In recent years, several studies have been published that estimated paternity based on molecular markers. Using their findings, I test the main assumptions of sexual selection theory applied to the evolution of polygyny in Otariids: that males show a large variance in reproductive success, and that the most successful mating strategy is performed by dominant males that aggressively defend a space or position within an aggregation of females.

2 Methods

A literature search in the Web of Knowledge database was conducted in August 2018 to find behavioural and genetic studies of RS and paternity in Otariids.

Behavioural Measures

Two reviews summarized results on behavioural measures of reproductive success in 14 species (Bonnes 1991; Lindenfors et al. 2002; Table 6.1).
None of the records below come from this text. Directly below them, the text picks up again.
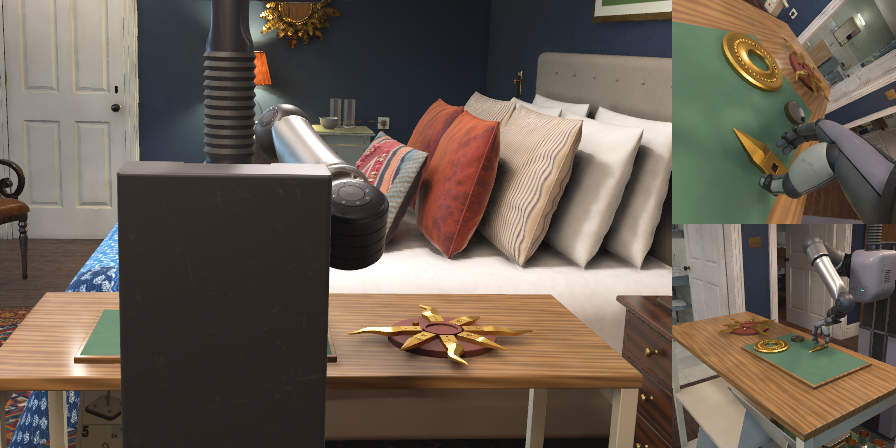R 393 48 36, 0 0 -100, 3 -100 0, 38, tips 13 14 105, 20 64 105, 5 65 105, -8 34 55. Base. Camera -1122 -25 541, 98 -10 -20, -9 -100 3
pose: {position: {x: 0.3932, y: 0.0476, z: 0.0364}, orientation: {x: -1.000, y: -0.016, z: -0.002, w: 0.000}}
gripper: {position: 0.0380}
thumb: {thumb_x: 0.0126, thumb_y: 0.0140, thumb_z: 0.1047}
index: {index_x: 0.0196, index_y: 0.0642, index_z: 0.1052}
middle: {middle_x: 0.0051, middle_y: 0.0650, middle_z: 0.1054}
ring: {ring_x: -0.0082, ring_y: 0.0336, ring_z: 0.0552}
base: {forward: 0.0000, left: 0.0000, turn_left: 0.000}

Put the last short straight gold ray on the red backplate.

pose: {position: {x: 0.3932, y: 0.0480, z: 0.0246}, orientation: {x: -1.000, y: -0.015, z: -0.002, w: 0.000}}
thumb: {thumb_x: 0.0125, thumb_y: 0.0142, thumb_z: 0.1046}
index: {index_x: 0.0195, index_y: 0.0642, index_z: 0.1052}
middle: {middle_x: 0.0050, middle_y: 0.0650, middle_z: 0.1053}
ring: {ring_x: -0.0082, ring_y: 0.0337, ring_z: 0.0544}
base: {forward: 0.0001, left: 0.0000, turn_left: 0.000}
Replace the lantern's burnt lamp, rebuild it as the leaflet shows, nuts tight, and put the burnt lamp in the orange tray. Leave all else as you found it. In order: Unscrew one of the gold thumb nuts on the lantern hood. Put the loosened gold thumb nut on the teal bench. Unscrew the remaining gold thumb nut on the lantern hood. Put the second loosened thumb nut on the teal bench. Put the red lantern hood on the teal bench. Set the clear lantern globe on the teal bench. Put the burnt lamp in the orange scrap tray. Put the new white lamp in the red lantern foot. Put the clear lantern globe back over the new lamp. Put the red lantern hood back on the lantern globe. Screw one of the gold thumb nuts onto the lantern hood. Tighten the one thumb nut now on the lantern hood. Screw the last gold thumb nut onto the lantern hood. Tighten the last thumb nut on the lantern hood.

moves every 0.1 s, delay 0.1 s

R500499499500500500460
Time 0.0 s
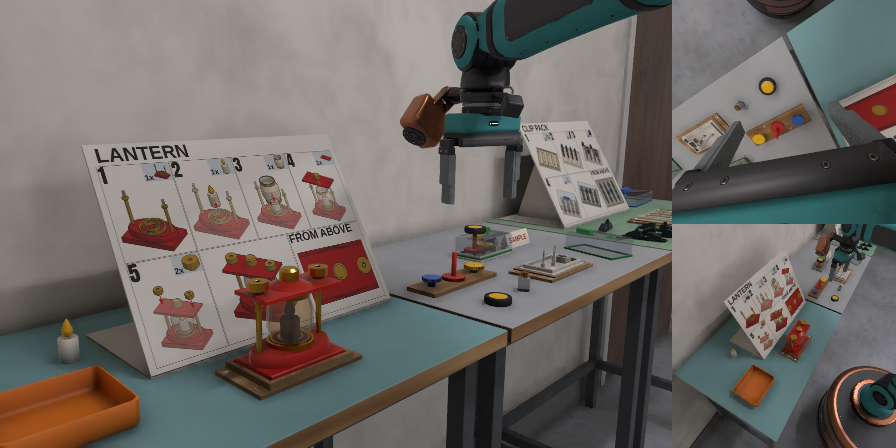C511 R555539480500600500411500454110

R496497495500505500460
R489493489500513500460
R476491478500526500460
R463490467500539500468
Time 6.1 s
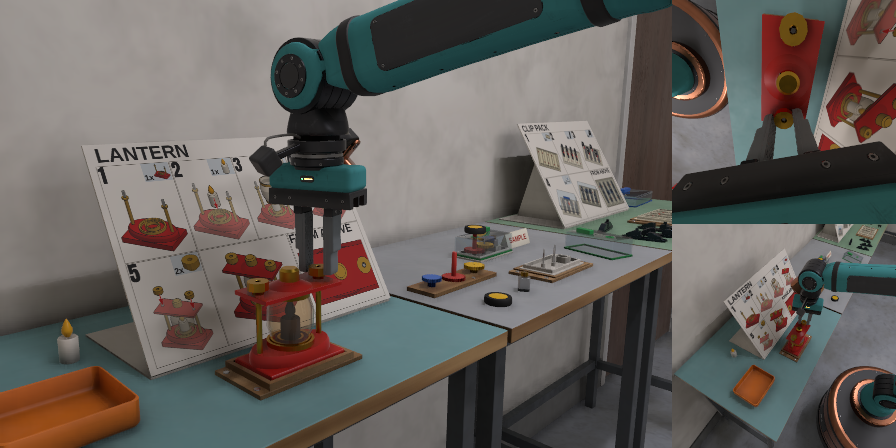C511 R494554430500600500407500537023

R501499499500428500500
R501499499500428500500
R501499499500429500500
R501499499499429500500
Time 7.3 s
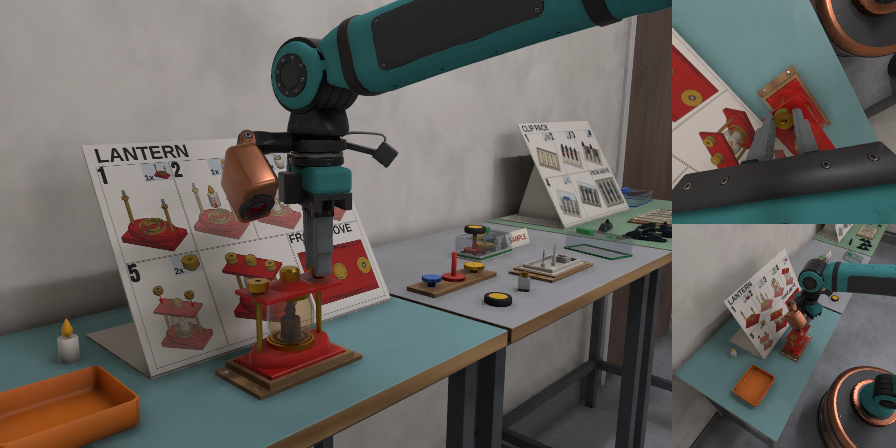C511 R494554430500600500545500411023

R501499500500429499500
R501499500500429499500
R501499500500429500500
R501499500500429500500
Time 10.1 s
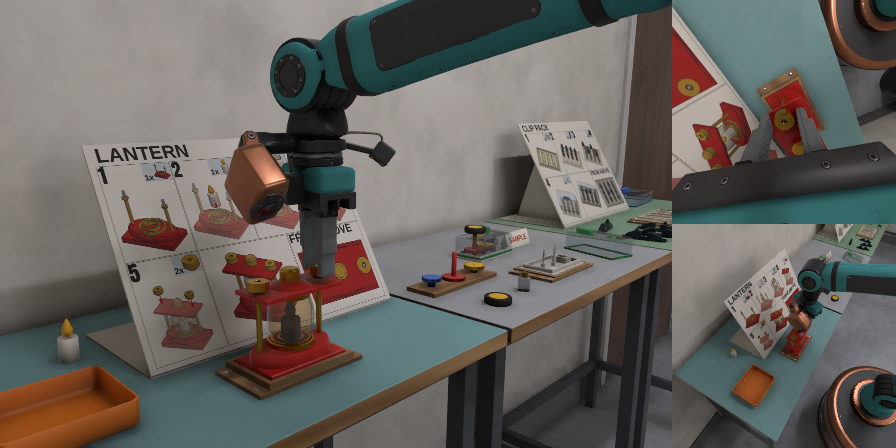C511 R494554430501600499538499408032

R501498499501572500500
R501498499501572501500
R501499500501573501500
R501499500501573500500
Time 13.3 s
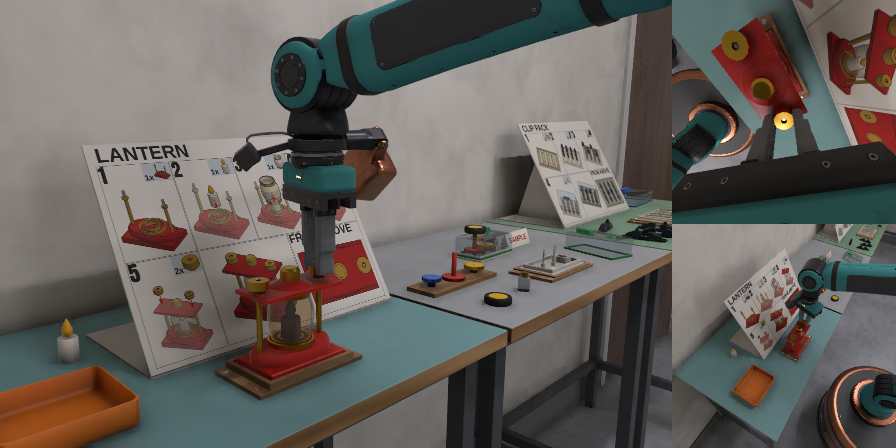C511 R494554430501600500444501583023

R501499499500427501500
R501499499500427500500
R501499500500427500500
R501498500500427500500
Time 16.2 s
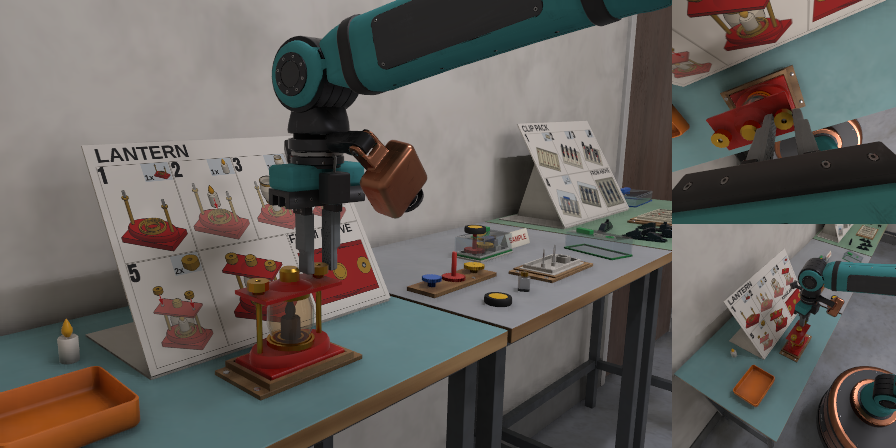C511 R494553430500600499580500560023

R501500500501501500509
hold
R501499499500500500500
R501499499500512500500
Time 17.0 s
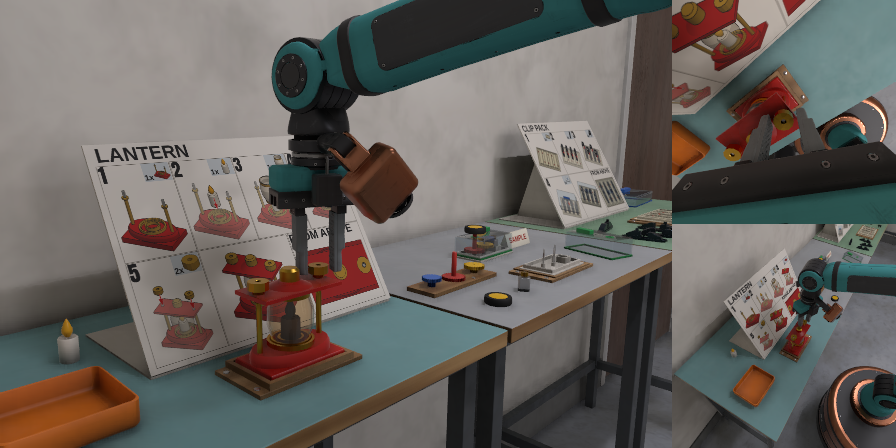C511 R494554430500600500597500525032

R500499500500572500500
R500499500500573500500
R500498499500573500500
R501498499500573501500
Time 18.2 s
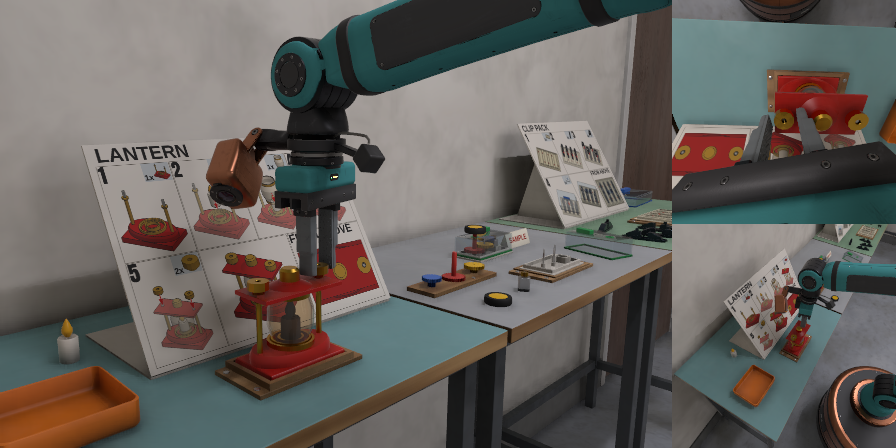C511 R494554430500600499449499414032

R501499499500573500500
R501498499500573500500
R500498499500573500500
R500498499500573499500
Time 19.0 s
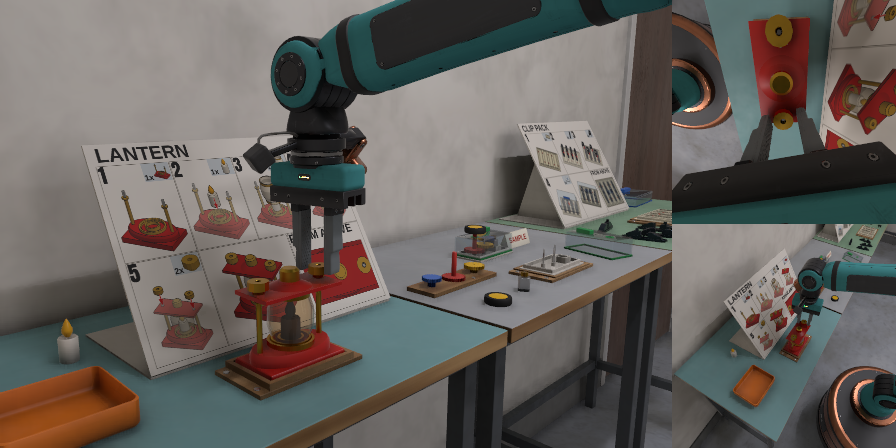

Bonnes (1991) discussed as indicators the operational sex ratio, the intensity of sexual selection (Is), and the maximum number of observed copulations by a single male (Table 6.1). Is is the variance in fitness scaled in relation to the square of the average fitness, which requires a measure of fitness for each adult male (Wade and Arnold 1980). Wade and Arnold (1980) applied this concept to data from a population of birds, using offspring/adult male and mates/adult male to calculate fitness. Bonnes (1991) reviews its use in Otariids and concludes that Is is the least reliable measure, because its failure to obtain a representative sample can produce extremely misleading values. Is is also very sensitive to the count of males that fail to reproduce. Lindenfors et al. (2002) provided data on harem size for most species of Otariids (Table 6.1).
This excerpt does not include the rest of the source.